Lieber, verehrter Freund der Abtei Saint-Joseph,

Am 15. September 1864 betritt ein 18 Monate zuvor zum Priester   geweihter, 32 Jahre alter Dominikaner namens Jean-Joseph Lataste   zum ersten Mal eine Strafanstalt. Sie liegt im ehemaligen herzoglichen Schloss von Cadillac-sur-Garonne, dem Weinbaustädtchen, in dem er aufgewachsen war; es sind rund 400 Frauen dort inhaftiert – je nach Art und Dauer ihrer Strafe in drei Gruppen aufgeteilt. Pater Lataste ist vom Prior seines Klosters in Bordeaux entsandt worden, um Exerzitien abzuhalten: Der viertägige Aufenthalt sollte seinem Leben die entscheidende Richtung geben.
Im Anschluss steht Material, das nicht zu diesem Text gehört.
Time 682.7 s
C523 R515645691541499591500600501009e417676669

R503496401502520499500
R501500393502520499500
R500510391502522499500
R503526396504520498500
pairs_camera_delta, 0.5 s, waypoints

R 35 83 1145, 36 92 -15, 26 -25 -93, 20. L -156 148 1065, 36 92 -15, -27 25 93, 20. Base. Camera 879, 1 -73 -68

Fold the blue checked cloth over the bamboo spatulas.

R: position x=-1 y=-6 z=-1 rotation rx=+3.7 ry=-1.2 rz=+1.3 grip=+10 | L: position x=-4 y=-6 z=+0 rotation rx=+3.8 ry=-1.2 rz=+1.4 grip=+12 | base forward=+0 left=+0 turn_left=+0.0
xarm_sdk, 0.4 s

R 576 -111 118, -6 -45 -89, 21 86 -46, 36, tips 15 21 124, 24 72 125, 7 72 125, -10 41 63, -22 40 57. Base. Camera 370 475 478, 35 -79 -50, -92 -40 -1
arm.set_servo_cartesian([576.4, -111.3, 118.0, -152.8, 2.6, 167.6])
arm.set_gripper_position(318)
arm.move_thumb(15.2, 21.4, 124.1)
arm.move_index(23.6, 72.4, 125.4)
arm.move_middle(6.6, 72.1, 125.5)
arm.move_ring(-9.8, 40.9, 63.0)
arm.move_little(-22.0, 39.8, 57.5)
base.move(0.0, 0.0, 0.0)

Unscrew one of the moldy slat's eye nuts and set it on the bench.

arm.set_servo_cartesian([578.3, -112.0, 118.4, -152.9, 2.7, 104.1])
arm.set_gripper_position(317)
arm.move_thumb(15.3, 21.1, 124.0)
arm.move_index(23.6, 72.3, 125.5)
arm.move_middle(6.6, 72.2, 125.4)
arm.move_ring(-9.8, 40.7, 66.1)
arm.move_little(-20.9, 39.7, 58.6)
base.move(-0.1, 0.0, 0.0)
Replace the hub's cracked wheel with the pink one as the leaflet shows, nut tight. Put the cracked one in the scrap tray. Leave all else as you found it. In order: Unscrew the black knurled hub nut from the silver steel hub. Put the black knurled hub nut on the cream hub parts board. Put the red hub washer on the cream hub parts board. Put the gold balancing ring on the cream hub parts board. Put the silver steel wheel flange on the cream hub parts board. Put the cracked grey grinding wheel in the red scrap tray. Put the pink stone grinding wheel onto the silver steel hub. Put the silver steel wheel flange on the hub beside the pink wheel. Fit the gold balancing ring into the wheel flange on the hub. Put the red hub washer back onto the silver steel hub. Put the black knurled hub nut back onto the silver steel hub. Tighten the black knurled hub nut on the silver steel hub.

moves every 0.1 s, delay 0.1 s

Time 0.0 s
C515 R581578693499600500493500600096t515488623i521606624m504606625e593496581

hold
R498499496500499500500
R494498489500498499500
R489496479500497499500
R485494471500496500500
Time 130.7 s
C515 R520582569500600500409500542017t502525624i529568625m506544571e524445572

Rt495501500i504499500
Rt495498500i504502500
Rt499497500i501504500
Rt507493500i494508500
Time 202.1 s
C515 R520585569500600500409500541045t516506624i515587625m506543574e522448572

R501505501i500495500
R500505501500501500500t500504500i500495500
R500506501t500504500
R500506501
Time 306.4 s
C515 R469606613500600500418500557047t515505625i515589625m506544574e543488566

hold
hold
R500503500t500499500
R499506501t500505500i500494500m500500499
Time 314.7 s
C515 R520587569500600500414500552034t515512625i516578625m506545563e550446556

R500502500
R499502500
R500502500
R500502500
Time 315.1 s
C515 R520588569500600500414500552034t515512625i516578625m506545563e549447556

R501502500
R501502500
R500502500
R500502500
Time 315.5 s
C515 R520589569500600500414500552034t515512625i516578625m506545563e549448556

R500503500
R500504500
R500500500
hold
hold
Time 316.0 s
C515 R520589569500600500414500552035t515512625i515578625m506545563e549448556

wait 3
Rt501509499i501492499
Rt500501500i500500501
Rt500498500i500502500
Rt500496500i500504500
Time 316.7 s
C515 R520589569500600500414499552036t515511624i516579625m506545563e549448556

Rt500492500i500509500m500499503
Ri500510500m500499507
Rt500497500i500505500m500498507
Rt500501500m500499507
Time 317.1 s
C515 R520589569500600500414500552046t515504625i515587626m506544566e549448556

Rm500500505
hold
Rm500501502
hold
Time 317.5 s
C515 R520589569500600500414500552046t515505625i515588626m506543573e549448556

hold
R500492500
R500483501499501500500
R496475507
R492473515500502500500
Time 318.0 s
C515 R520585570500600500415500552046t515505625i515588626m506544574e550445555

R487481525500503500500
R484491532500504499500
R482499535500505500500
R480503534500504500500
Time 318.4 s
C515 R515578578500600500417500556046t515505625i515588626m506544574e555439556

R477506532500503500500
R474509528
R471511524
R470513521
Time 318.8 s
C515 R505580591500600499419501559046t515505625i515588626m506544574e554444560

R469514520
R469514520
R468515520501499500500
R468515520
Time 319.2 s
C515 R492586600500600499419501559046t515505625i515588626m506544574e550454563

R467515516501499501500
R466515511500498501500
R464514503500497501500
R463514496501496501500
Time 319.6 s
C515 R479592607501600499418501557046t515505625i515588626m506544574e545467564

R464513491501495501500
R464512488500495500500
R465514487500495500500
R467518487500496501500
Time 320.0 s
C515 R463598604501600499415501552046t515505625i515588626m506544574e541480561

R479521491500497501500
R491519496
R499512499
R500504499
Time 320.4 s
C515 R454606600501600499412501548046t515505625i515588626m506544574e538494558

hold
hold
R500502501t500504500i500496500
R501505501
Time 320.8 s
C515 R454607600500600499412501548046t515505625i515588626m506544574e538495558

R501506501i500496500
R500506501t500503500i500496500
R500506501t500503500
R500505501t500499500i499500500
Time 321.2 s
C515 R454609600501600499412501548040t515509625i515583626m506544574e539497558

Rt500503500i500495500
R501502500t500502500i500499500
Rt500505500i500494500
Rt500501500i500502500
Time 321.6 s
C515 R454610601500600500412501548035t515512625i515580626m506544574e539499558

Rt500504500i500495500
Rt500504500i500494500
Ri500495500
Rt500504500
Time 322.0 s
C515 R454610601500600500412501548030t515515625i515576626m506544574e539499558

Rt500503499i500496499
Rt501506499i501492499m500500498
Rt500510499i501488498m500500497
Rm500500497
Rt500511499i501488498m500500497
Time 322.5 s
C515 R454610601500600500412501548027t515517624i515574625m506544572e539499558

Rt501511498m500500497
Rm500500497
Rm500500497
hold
Alcide Vital Lataste wurde am 5. September 1832 in Cadillac geboren und einen Tag später getauft. Er hatte sechs ältere Geschwister. Sein Vater Vital besaß ein paar Weinberge, betrieb aber auch einen Tuchhandel, der ihm einen gewissen Wohlstand bescherte. Er bezeichnete sich gern als Freidenker; obwohl er selbst kein Kirchgänger war, hatte er nichts gegen die Frömmigkeit seiner Frau und ließ ihr freie Hand bei der christlichen Erziehung der Kinder. Alcide sorgte sich sein ganzes Leben lang um das ewige Heil seines Vaters.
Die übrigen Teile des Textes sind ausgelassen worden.